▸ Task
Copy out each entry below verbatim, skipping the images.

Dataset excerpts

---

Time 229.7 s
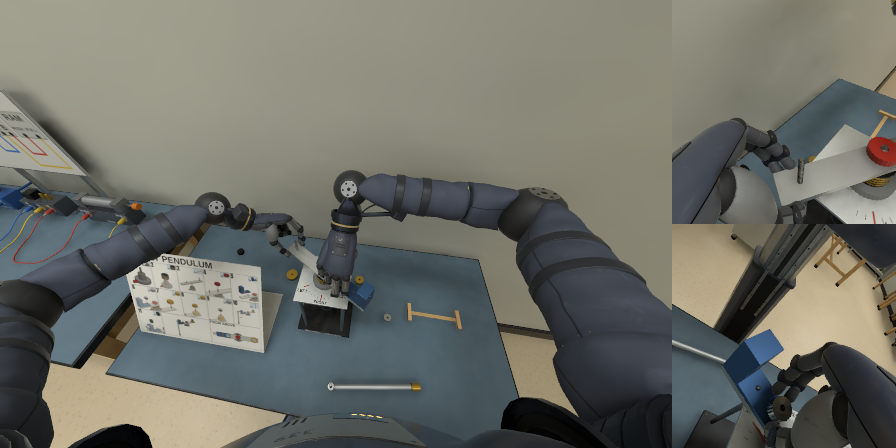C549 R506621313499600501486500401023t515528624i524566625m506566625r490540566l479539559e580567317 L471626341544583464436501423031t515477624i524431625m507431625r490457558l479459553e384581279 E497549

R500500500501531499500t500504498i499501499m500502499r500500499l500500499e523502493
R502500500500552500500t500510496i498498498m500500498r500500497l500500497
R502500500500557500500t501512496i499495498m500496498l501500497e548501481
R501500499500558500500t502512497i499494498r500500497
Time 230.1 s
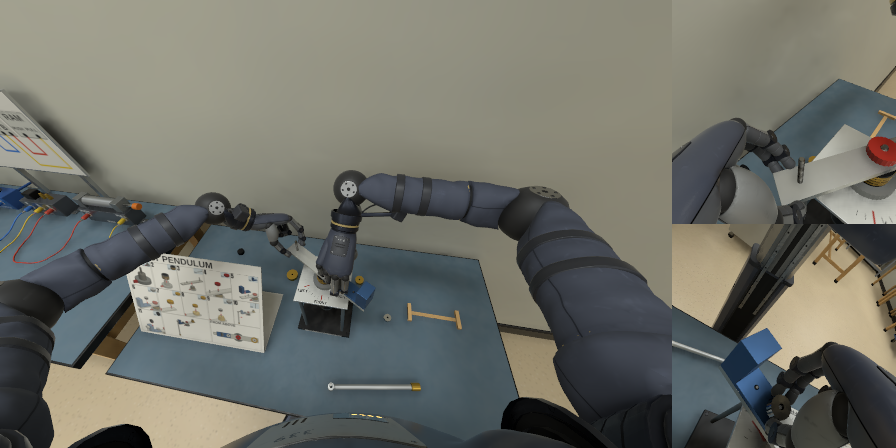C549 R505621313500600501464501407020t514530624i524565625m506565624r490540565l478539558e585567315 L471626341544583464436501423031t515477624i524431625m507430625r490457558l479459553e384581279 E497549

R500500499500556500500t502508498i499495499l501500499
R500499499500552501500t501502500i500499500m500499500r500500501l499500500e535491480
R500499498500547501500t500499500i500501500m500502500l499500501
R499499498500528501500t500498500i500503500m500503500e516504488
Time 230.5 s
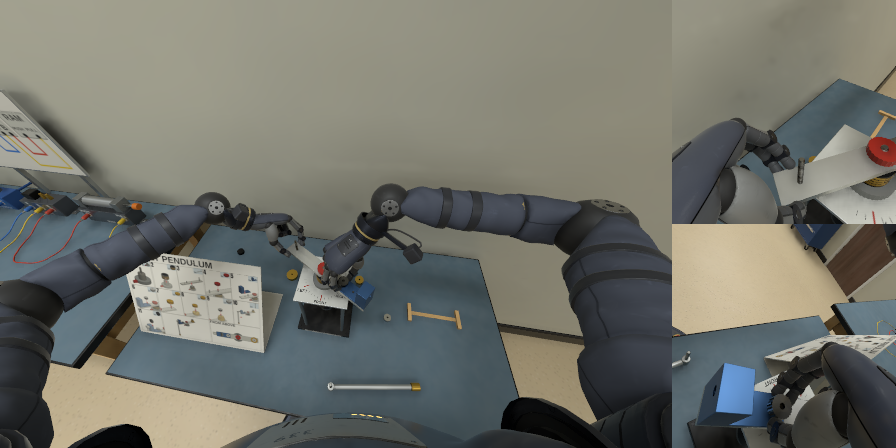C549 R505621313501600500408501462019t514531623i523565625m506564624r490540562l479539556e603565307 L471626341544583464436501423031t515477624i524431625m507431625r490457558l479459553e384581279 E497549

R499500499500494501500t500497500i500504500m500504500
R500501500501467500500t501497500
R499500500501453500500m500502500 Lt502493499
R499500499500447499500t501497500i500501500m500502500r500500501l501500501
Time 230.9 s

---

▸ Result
Time 229.7 s
C549 R506621313499600501486500401023t515528624i524566625m506566625r490540566l479539559e580567317 L471626341544583464436501423031t515477624i524431625m507431625r490457558l479459553e384581279 E497549

R500500500501531499500t500504498i499501499m500502499r500500499l500500499e523502493
R502500500500552500500t500510496i498498498m500500498r500500497l500500497
R502500500500557500500t501512496i499495498m500496498l501500497e548501481
R501500499500558500500t502512497i499494498r500500497
Time 230.1 s
C549 R505621313500600501464501407020t514530624i524565625m506565624r490540565l478539558e585567315 L471626341544583464436501423031t515477624i524431625m507430625r490457558l479459553e384581279 E497549

R500500499500556500500t502508498i499495499l501500499
R500499499500552501500t501502500i500499500m500499500r500500501l499500500e535491480
R500499498500547501500t500499500i500501500m500502500l499500501
R499499498500528501500t500498500i500503500m500503500e516504488
Time 230.5 s
C549 R505621313501600500408501462019t514531623i523565625m506564624r490540562l479539556e603565307 L471626341544583464436501423031t515477624i524431625m507431625r490457558l479459553e384581279 E497549

R499500499500494501500t500497500i500504500m500504500
R500501500501467500500t501497500
R499500500501453500500m500502500 Lt502493499
R499500499500447499500t501497500i500501500m500502500r500500501l501500501
Time 230.9 s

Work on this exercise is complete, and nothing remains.